ガイコツ1

文字数 1,126文字

ガイコツザウルス(高知県奈半利)

 太平洋に面した小さな町、奈半利。海と山に挟まれていて、大きく無い田畠、古い家並み、低い建物ぐらいしかない中に一際大きな建造物がドンと構える。それはまるで大きな恐竜のようにズシリとそびえ立っている。海から吹く風が吹くたびに複雑な風切り音が金属の骨格のみの構造物の中で複雑に反射して、奇妙な「ギャワワワワ」と雄叫びをあげる。六歳になる山本直人にとっては、とても巨大で、不気味で、しかし、とても大きな力を持った存在に見える。
 「ありゃ、まっこと高いきに。」
 現役の漁師である祖父の慎太郎は、日に焼けた顔に皺をさらに刻みながら孫に説明する。目を細めているので笑って説明しているようにも見えるが、直人は慎太郎が笑ってないことを理解している。慎太郎は分かりきったことを繰り返すように言葉に変える。だから嘘を言わない。直人は、大人が笑いながら話すことは冗談か嘘であることは幼年者ながらしっかり理解していた。
 「じいちゃん、高いがはわかっちゅう。
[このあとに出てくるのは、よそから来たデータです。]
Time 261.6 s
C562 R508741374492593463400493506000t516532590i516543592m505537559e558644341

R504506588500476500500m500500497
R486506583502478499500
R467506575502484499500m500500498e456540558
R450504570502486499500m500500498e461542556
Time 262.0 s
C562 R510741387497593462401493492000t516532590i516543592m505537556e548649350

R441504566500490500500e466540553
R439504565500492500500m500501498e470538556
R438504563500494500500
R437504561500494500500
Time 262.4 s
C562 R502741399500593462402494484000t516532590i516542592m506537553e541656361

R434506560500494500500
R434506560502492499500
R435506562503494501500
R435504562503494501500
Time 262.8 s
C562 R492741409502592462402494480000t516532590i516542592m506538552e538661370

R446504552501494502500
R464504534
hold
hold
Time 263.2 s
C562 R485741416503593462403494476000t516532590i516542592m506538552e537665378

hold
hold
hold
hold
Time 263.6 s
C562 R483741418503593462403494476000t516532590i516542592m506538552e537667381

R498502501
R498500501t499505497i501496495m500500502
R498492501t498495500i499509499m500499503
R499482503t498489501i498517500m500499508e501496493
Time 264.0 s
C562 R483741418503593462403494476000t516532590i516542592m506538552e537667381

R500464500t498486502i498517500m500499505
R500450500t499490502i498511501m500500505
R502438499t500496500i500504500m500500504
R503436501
やけんど、そりゃ、大きさのことかや?」
 「そうや、やけんど、あれは値段もこじゃんと高いんよ。」
 「どればあ高い?」
 「奈半利駅ビル三つ分。」
 慎太郎が指差す先に、高架線の終点駅である奈半利駅。街に似合わずコンクリート打ちっぱなしの近代的な建物である。一階にお土産売り場があり、二階の改札口と同階にレストランがある。世間的には駅ビルとは言えないが、奈半利からほとんど出たことない慎太郎にとっては、駅舎はビルと認識される。直人も奈半利駅がビルとは思ってない。なぜなら、そこから少し離れたところにある、今、慎太郎と見ている恐竜のような鉄骨の建物の方が大きくて立派だからだ。あんな駅にビルという呼び名は付けてほしくない。奈半利で一番大きくて、一番値段が高いのは、あの鉄骨の建物、ガイコツザウルスに違いないのだから!しかし、直人は慎太郎の返答に満足していた。自分が憧れるガイコツザウルスには駅が三つ買えるほどの価値がある評価を聞けたからだ。「ガイコツザウルスは絶対すごくて、すごいんだ!」得意満面の真人を見て、慎太郎は理解できなかったが、孫が話を聞いて喜んでいるという事実だけを追いかけた。
 「プッ、十四時になりました。津波警報のテストを行います。」
 唐突な音に鳥がざわめき飛び立っていく。有線放送が町中のスピーカーから前置きを放送する。真人は予告に身を竦める。嫌な音が始まる。
 ウーーーーーー
 頭を締め付けるようなサイレンが低い空を覆うように駆け巡る。胸の辺りが不安でざわめき、せっかくの初夏の太陽の光が、目を突くような眩しさと、ひり付くような熱だけを強くして、恵みである暖かさを奪われてしまう。